Also we demonstrate a connection of this problem in one-dimensional case
with one combinatorial question about finite permutations; and pose some
unsolved problems.
\end{abstract}

The practical problem of assigning frequencies to transmitters 
in a cellular network has been approximated by various combinatorial 
and/or geometrical formulations. Most often it is treated as a
problem of finding a colouring of a metric space (e.g. a graph). The required
colouring should satisfy a certain set of restrictions; usually each 
restriction involves two vertices, and the restrictions therefore are
called {\em binary constraints}.


In this note we consider a variant of the standard binary constraints
problem in which frequencies (or {\em colours}) can take on arbitrary 
real values. Apart from its theoretical significance, this problem can 
also have some practical importance; especially for the question
to what extent one can improve the performance by using more channels
within the same frequency interval.

\bigskip
Let $(M,d)$ be an arbitrary metric space. By a (real-valued) 
{\it colouring} of $M$ we mean any function $c:M\ra\R$; the {\it span}
of the colouring being $$sp(c)=\sup_{m\in M}c(m)-\inf_{m\in M}c(m).$$
By a {\it restriction function} we mean any non-increasing function 
$f:\Rplus\ra\RO$. A colouring $c$ of $M$ {\it satisfies} the restriction $f$
if for every two distinct elements $x,y$ of $M$ we have 
$$|c(x)-c(y)|\geq f(d(x,y)).$$

The real-valued frequency assignment problem in its most general form
can now be stated as follows: 

given a metric space $M$ and a restriction function $f$, find the value of
$\inf\;sp(c)$ for all colourings $c$ of $M$ satisfying the restriction $f$.
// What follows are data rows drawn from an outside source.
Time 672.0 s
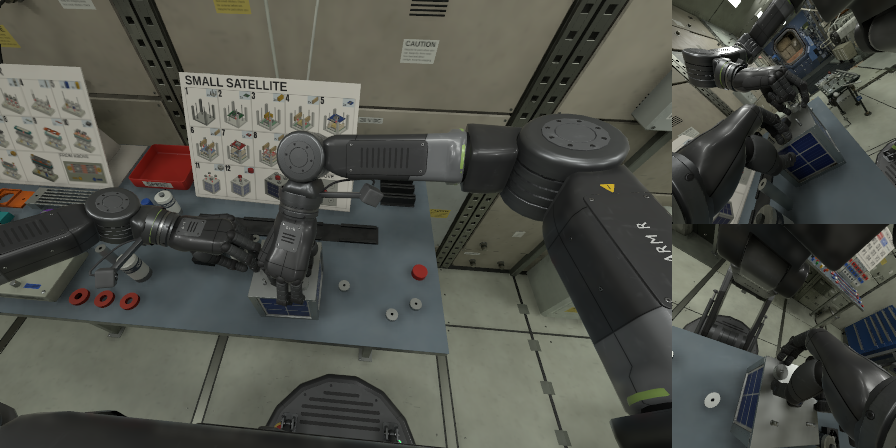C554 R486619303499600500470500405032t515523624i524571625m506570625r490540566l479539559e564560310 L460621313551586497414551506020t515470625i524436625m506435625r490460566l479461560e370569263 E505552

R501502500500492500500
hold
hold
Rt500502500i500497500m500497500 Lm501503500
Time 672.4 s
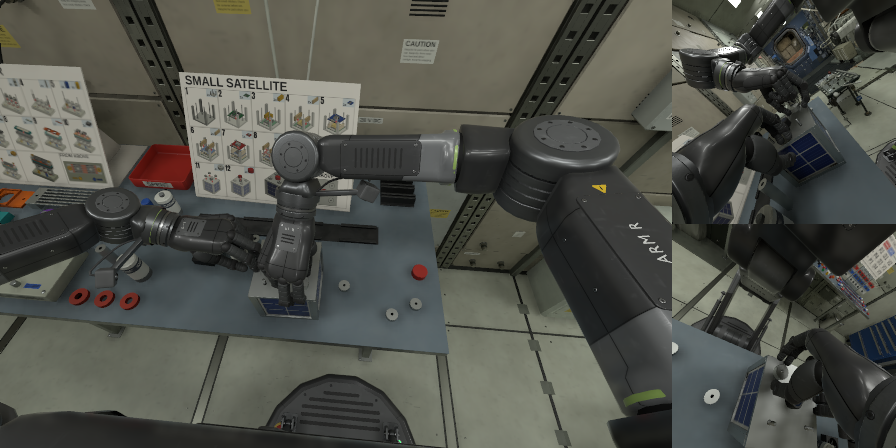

We shall denote this number by $sp(M,f)$.

First we shall study this problem for $M=\Z$, the set of integers, with
the natural metric $d(x,y)=|x-y|$.
The restriction function in this case is determined by a non-increasing
sequence $f=(f_n)_{n>0}$ of non-negative real numbers. The first question 
which arises in this situation is whether $sp(\Z,f)$ is finite or infinite.
We shall give the complete answer to this question, and also we'll find upper
bounds on the span when it is finite.

\begin{th}\label{th1}
For the restrictions sequence $f_n=1/n$, the span
$sp(\Z,f)$ is finite and does not exceed 
$$1+\ph=2.618\ldots,$$
where $\ph=(1+\sqrt{5})/2$
is the golden ratio. There exists a colouring $c$ of span $1+\ph$ 
satisfying $f$.
\end{th}

\begin{th}\label{th2}
For an arbitrary restrictions sequence $f=(f_n)$, 
the span $sp(\Z,f)$ is finite if and only if 
$C=\sup\{nf_n\mid n>0\}$ is finite; and the span does not exceed $C(1+\ph)$.
\end{th}

\begin{th}\label{th3}
If the sum $s=\sum_{n>0}f_n$ is finite then the span
$sp(\Z,f)$ is finite, and the span does not exceed $2s$.
\end{th}

First we shall derive Theorem \ref{th2} from Theorem \ref{th1}, 
and prove Theorem \ref{th3}; both
proofs are fairly easy. Then we'll give a proof of Theorem \ref{th1}.

\bigskip
PROOF OF THEOREM \ref{th2}. The ``if'' part immediately follows from Theorem 1.
Indeed, if the number $C$ is finite then for all $n$, $f_n\leq C/n$;
and we can take the colouring $c$ from Theorem 1 multiplied by $C$.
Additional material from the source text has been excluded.